More women report experimenting with bisexuality, CDC survery finds

Increase in bisexuality reported among women

September 16, 2005|By LOS ANGELES TIMES

LOS ANGELES - More than half of American teens age 15 to 19 have engaged in oral sex, increasing to nearly 70 percent for those who are 18 and 19, according to the largest federal study of the nation's sexual practices.

The study also found that 11 percent of women age 18 to 44 reported having at least one homosexual experience in their lifetime, up from 4 percent in the last study conducted in 1992.

Taken together, the two findings suggest a possible shift in sexual practices, in which females are using oral and gay sex "as a safer alternative than [vaginal] sex with men," said epidemiologist William D. Mosher of the National Center for Health Statistics, the study's lead author.

"If it is seen as a safer alternative, it is an interesting response to the campaigns to reduce teen pregnancy and to reduce sexually transmitted diseases and HIV," he said.

The study, however, found that only 9 percent of the teens reported using condoms during oral sex. Studies have shown that gonorrhea, syphilis, herpes and the human papillomavirus can all be transmitted in this manner.

"They have not been given a strong enough message about the health risks of oral sex," said Dr. Claire Brindis of the University of California, San Francisco.

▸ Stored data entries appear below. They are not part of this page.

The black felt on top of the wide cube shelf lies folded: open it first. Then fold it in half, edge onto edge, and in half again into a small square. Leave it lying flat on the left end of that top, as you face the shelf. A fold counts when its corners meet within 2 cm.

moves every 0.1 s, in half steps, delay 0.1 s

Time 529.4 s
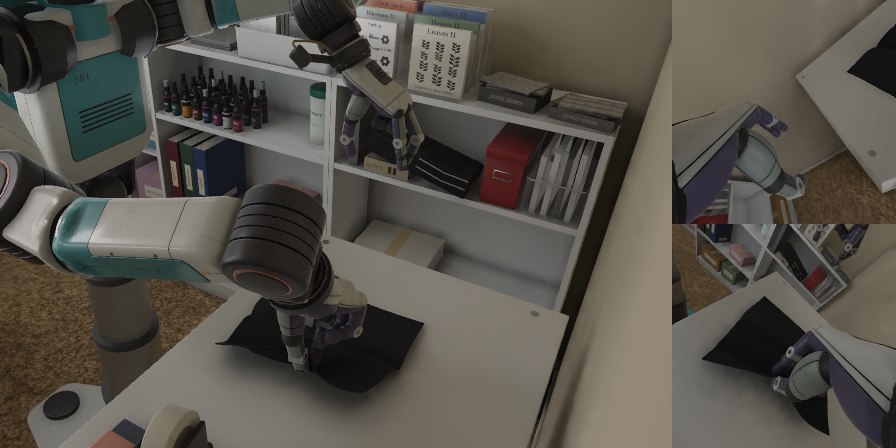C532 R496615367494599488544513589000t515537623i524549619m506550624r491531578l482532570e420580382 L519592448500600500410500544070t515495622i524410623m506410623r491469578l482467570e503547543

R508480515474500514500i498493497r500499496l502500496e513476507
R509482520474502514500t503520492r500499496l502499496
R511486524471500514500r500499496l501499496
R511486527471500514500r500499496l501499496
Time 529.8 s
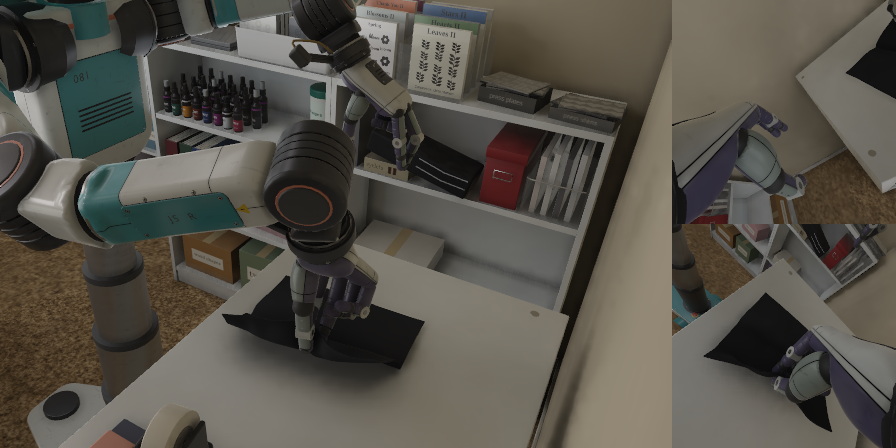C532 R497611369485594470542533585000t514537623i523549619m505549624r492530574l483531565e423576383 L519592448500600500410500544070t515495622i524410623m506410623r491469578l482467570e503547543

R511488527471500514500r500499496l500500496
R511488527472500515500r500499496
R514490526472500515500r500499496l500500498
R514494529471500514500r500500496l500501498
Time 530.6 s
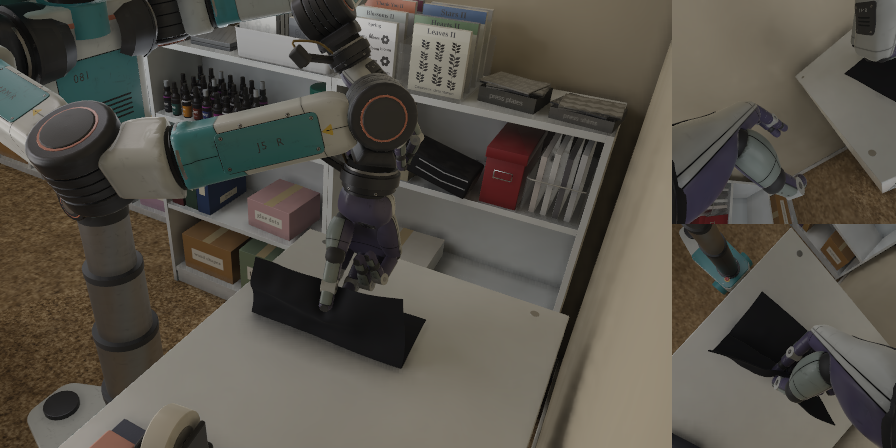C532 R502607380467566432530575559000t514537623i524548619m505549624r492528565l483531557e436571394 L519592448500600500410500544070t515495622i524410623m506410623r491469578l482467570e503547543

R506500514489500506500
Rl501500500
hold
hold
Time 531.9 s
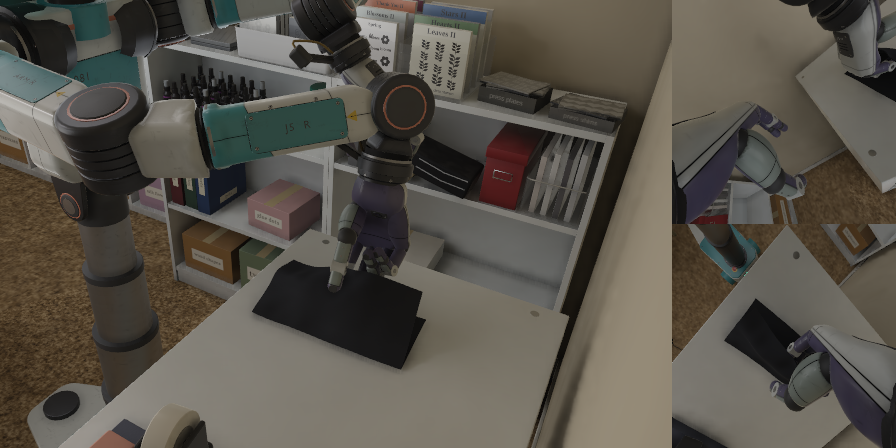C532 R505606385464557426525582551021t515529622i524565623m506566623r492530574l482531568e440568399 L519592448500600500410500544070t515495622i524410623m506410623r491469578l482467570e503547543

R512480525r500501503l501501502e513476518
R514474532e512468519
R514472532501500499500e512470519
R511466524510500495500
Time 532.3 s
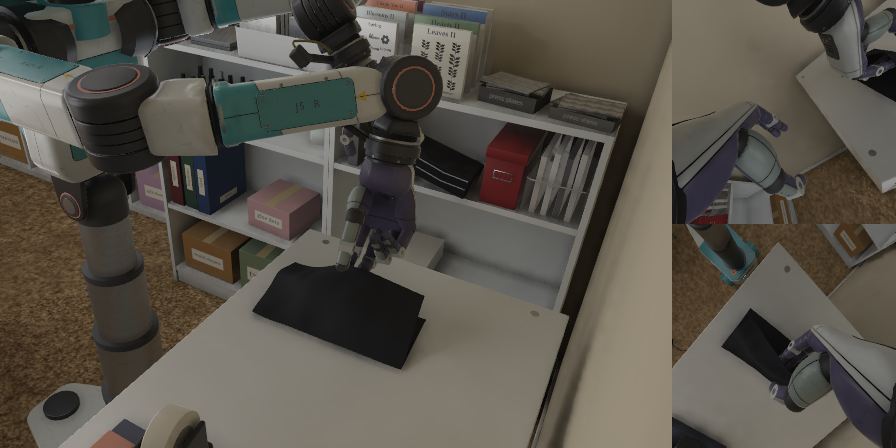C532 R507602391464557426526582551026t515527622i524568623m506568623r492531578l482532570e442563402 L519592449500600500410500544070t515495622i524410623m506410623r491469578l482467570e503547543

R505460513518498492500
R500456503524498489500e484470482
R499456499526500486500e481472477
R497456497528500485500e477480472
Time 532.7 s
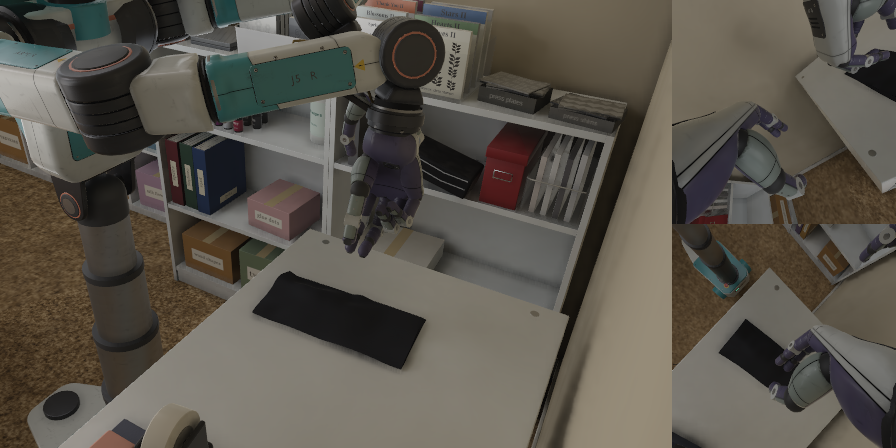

James Wagoner, president of Advocates for Youth, a reproductive health organization in Washington, said the study showed that society is undergoing a social transition sexually, with women and girls becoming more sexually confident.

"It calls into question the stereotype of boys as hunters and girls as prey. Something going on here is creating more balance between the sexes than we have seen before."

But Brindis cautioned that some of the apparent increases may represent an increased comfort level in discussing intimate behaviors rather than an actual increase in activity.

Some people may just now "be disclosing information that had probably occurred for decades," she said.

The study, conducted between March 2002 and March 2003, involved in-home interviews of 12,571 people by trained female interviewers.